Kurz vor der anstehenden Hauptversammlung taumelt die Aktie der Deutschen Bank wieder Richtung 10 Euro. Seit Jahresanfang ist die Aktie mit einem Minus von an die 30 Prozent der schwächste Titel im deutschen Leitindex. Dabei haben die Frankfurter schon einiges unternommen, um dem Kursverfall zu stoppen. Anfang April musst John Cryan seinen Chefposten räumen und wurde durch Christian Sewing ersetzt.

Wirklich Ruhe kehrte mit dem Wechsel in der Chef-Etage aber nicht ein. Nachdem der Vorstand aus der Schusslinie war, richtete sich die Kritik gegen den Vorsitzenden des Aufsichtsrates, Paul Achleitner. Nicht wenige Aktionäre und Experten sehen das eigentliche Problem der Deutschen Bank im Chef des Aufsichtsrates. Die Art und Weise wie Achleitner John Cryan aus dem Amt befördert hat, stößt vielen Sauer auf.

Nach der Kritik an dem Führungswechsel, der Diskussion um die Boni-Zahlungen und den drohenden Abstufungen durch die Ratingagenturen, legen jetzt die Analysten nach. Barclays ist heute die dritte internationale Adresse, die das Kursziel der Deutschen Bank unter 10 Euro sieht. Barclays-Analyst Amit Goel gab heute ein Kursziel von 8 Euro aus und riet den Anlegern in seiner Studie die Deutsche Bank entsprechend im Depot zu gewichten.

Bereits Ende April kam die Société Générale in einer Studie beim Kursziel zum gleichen Ergebnis. Klar, dass hinter dem Kursziel die Einschätzung „Sell“ steht. Schon im Oktober vergangenen Jahres sorgte eine Analyse von der Citibank für Aufsehen. Andrew Coombs stufte die Aktie mit „Sell“ ein und gab ein Kursziel von 9,50 Euro aus. Mittlerweile hat Coombs bei der Deutschen Bank noch zweimal nachgelegt und hat das Kursziel über 8,60 auf 8,30 gesenkt.

Die zahlreichen Abstufungen zeigen Wirkung im Kurs. Obwohl der sich der DAX heute recht freundlich präsentiert, zählt die Aktie der Deutschen Bank zu den schwächsten Titeln im deutschen Leitindex.
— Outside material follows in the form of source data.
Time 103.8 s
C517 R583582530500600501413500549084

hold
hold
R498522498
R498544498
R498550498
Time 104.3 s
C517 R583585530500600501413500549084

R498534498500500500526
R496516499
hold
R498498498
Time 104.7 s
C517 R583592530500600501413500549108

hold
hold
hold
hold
Mit einem Minus von 3 Prozent fällt sie auch unter die Marke von 11 Euro.

Der Abstand zu einstelligen Kursen wird damit immer kleiner. Sollten die Analysten weiterhin ihre Kursziele senken, dann dürfte es nur noch eine Frage der Zeit sein, bis die Aktie wieder unter 10 Euro notiert. Aktuell springt der Deutschen Bank niemand zur Seite wie noch vor fast zwei Jahren. Diesmal sind die Frankfurter auf sich alleine gestellt.
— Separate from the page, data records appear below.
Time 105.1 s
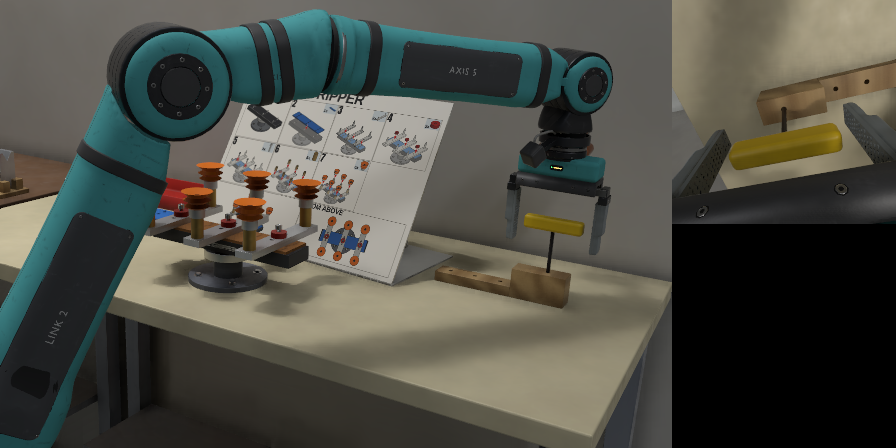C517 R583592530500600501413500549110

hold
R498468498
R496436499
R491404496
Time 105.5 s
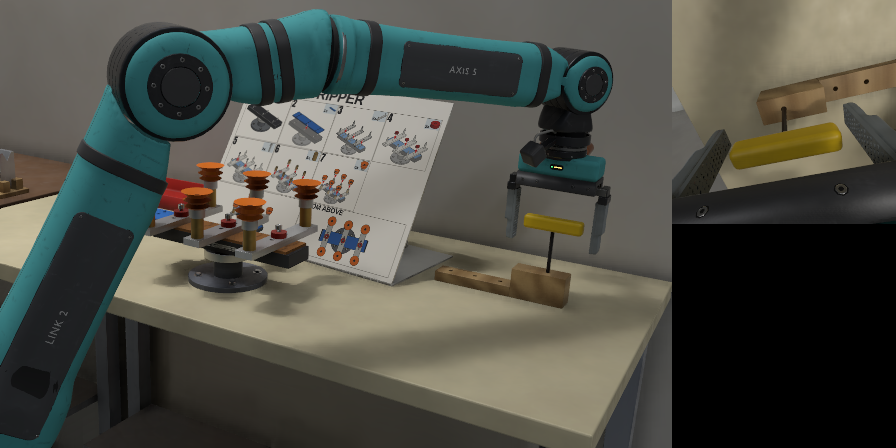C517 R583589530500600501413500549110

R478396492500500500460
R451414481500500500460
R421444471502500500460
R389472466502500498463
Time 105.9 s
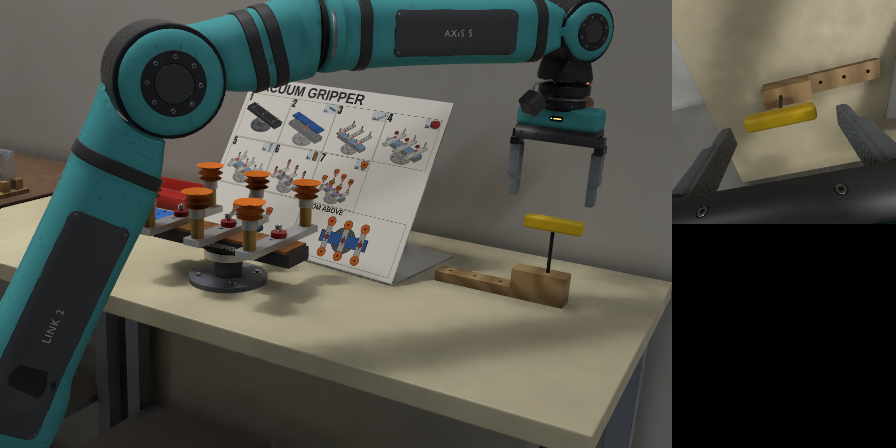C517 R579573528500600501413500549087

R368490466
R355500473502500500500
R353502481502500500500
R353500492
In gut einer Woche steht die Hauptversammlung der Deutschen Bank auf dem Programm. Sollte der Kurs bis dahin nicht schon unter 10 Euro gefallen sein, dürfte dies die letzte Möglichkeit sein, einen Kursrutsch unter 10 Euro zu verhindern. Dafür müsste es aber wohl einen Paukenschlag geben, zum Beispiel die Abwahl von Paul Achleitner.